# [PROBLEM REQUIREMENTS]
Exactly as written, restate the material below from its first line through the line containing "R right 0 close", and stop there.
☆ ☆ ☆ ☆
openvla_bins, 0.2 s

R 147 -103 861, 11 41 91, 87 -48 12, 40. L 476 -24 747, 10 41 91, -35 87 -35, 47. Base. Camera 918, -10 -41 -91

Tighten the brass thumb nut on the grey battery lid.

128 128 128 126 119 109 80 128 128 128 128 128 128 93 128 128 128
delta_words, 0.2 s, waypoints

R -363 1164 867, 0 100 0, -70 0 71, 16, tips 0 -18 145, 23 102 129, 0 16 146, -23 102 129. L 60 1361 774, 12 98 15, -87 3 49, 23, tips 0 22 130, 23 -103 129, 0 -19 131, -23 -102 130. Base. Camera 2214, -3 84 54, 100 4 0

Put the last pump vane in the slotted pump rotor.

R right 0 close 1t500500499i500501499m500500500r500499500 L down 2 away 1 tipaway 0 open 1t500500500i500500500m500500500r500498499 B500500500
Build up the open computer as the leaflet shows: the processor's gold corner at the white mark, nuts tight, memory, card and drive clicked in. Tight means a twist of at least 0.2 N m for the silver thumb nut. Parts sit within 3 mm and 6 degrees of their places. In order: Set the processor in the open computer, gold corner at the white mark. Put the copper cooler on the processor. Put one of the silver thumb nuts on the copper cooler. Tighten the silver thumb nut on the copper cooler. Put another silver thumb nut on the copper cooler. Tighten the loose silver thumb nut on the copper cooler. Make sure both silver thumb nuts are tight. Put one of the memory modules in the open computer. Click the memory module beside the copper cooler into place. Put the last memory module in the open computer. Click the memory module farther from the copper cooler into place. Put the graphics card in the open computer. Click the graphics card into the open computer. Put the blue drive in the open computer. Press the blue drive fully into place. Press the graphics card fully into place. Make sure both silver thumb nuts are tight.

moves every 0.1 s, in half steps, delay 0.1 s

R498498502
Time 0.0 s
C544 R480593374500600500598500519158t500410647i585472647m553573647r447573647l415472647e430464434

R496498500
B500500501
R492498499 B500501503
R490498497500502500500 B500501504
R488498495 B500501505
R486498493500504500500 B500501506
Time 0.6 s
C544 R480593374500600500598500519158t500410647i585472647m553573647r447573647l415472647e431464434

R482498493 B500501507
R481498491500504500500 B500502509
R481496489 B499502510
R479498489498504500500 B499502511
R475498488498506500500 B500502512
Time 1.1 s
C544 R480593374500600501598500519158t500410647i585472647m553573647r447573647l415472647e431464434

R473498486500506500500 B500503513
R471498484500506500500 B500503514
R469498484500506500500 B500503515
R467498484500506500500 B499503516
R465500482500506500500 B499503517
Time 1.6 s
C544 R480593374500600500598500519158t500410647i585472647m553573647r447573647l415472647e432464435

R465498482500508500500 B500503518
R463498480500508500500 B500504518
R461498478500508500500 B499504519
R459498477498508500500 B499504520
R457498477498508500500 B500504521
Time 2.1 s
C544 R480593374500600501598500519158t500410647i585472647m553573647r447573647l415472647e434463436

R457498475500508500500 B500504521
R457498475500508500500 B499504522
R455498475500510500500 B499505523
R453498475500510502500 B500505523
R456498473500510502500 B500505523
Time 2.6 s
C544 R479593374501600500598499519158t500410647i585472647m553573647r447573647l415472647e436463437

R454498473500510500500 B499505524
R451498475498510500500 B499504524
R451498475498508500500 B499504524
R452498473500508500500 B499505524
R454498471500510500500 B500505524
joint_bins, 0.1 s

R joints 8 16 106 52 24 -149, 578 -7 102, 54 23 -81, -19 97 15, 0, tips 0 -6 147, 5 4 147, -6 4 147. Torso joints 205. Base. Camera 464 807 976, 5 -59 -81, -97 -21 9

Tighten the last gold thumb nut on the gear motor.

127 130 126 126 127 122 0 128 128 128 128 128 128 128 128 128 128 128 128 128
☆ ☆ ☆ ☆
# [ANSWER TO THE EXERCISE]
openvla_bins, 0.2 s

R 147 -103 861, 11 41 91, 87 -48 12, 40. L 476 -24 747, 10 41 91, -35 87 -35, 47. Base. Camera 918, -10 -41 -91

Tighten the brass thumb nut on the grey battery lid.

128 128 128 126 119 109 80 128 128 128 128 128 128 93 128 128 128
delta_words, 0.2 s, waypoints

R -363 1164 867, 0 100 0, -70 0 71, 16, tips 0 -18 145, 23 102 129, 0 16 146, -23 102 129. L 60 1361 774, 12 98 15, -87 3 49, 23, tips 0 22 130, 23 -103 129, 0 -19 131, -23 -102 130. Base. Camera 2214, -3 84 54, 100 4 0

Put the last pump vane in the slotted pump rotor.

R right 0 close 1t500500499i500501499m500500500r500499500 L down 2 away 1 tipaway 0 open 1t500500500i500500500m500500500r500498499 B500500500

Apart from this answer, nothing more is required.